For many of Scudder’s students, who are Black and Latino, the act of bringing the figures to life has struck a chord. It’s one thing to open a history book and read a few paragraphs about who someone was and what they accomplished during their lifetime, said Gonzalez. It’s entirely another to revisit their story through public art (Scudder’s class has also tried live theater and role playing as a way to boost student engagement).
He remembered a recent day in class, when Scudder entered the school wearing a sign that read “Boycott Grapes,” with the logo of the National Farm Workers Association. All day, he had to explain to people—both students and fellow educators—that it was a reference to the late labor activist César Chávez, who in 1965 led the Delano Grape Strike, the start of a five-year fight for farm workers to unionize.
“It just shows that there is a lack of knowledge around Hispanic icons,” Gonzalez said. That’s true of countless Black figures in American history, too, he later added, pointing to the mural of Newton that sits at the corner of the building, surrounded by orange and red brick.
In that piece, a young Newton looks out from the frame, as if he is scanning the street for passers-by. Buildings, silhouetted in reds and pinks, rise behind him. A panther leaps forward from the grey of his shirt, more eager than it is menacing. Beside him, and soaring above his head, are the words “The revolution has always been in the hands of the young.” Newton spoke the words from jail in 1968, as the Black Power movement continued outside of prison walls.
Scudder (center, in the cap) with his students and the Bright Spaces team.
Scudder, who is in his sixth year teaching at HSC, was also able to use Newton’s history as a chance to teach students about the Black Panther Party in New Haven, which ran both coalition meetings and its revolutionary Free Breakfast Program in the city from the late 1960s through the early 1970s. This fall, that history seems especially present with the passing of Hill matriarch Ann Boyd, a co-founder of the Hill Parents Association who worked to keep Panther history alive decades after the chapter had dissolved.
“It seems like everything that happens in the U.S. intersects with New Haven,” Scudder said (case and point: National Farm Workers Association co-founder Dolores Huerta spoke in the city in 2022). This year, he’s often reminded of that as he gets a course in New Haven history off the ground. After Gonzalez cut the ribbon Friday, he took students over to the side of the building, where a painted-over break in the brick extends from the sidewalk towards the top of the wall. It felt like another potential blank canvas.

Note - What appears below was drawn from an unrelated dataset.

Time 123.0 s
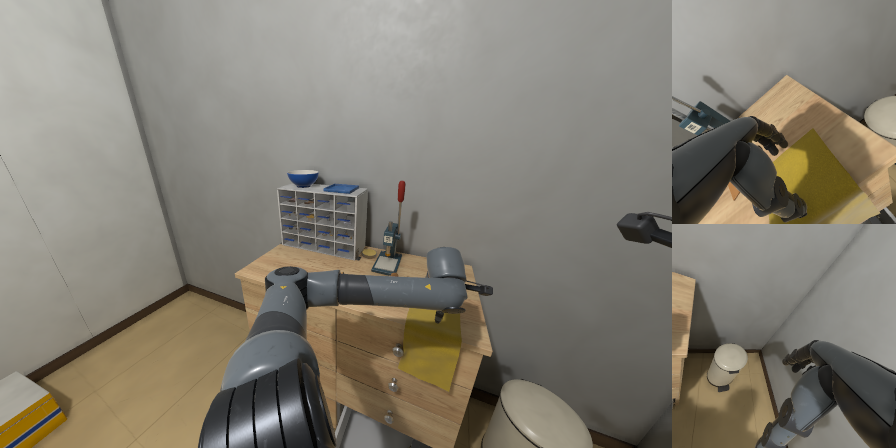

“I’d probably want to see something with law or social justice,” since HSC is New Haven’s “social justice” magnet high school, said senior Taylor Hargreaves, who loves the school’s small, tight-knit feel. Born and raised in the city’s Newhallville neighborhood, she’s very influenced by the Black Lives Matter movement, she said. “Like a whole lot of fists in the air.”

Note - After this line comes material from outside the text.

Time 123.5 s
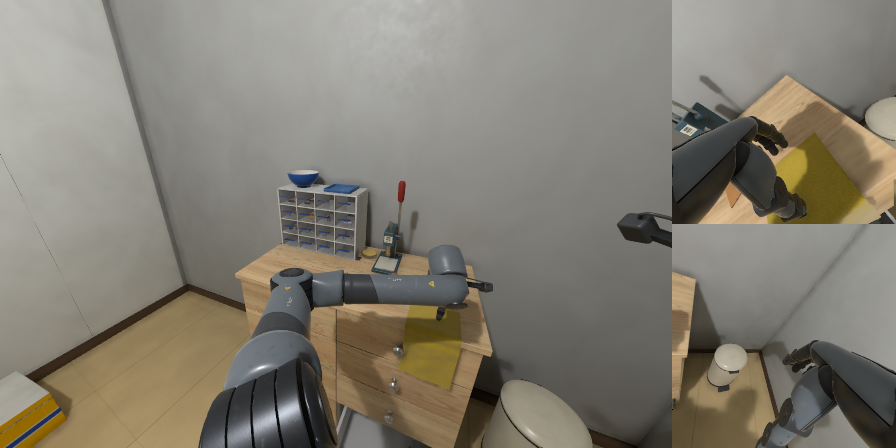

Diana Paola Robles Manso, who is currently working on a class project about the feminist writer Gloria Anzaldúa for Hispanic Heritage Month, emphasized the importance of having a figure or moment who could speak to students through art. Before the mural project, for instance, she had heard of Chisholm, “but I didn’t get a deeper understanding of the history until I saw it in my face,” she said.
Building Leader (that’s a fancy word for principal) Nick Perrone, who arrived at HSC earlier this year after several August transfers at the New Haven Board of Education, said he’s excited for the new murals, and hopeful that there will be more to come. Just as murals have beautified the inside of the school in recent years, this makes HSC—which is an old building, where the toll of time is sometimes visible—more welcoming for current and future students and staff.
“It’s so exciting to be a part of it,” he said. “In many ways, each of us is an empty space waiting to be filled with something. It’s beautiful that they took these empty spaces” and used them as a chance to make history come alive.
Wang, who is now working with students at Celentano School, had echoed that praise earlier in the day. “This is just a celebration,” she said.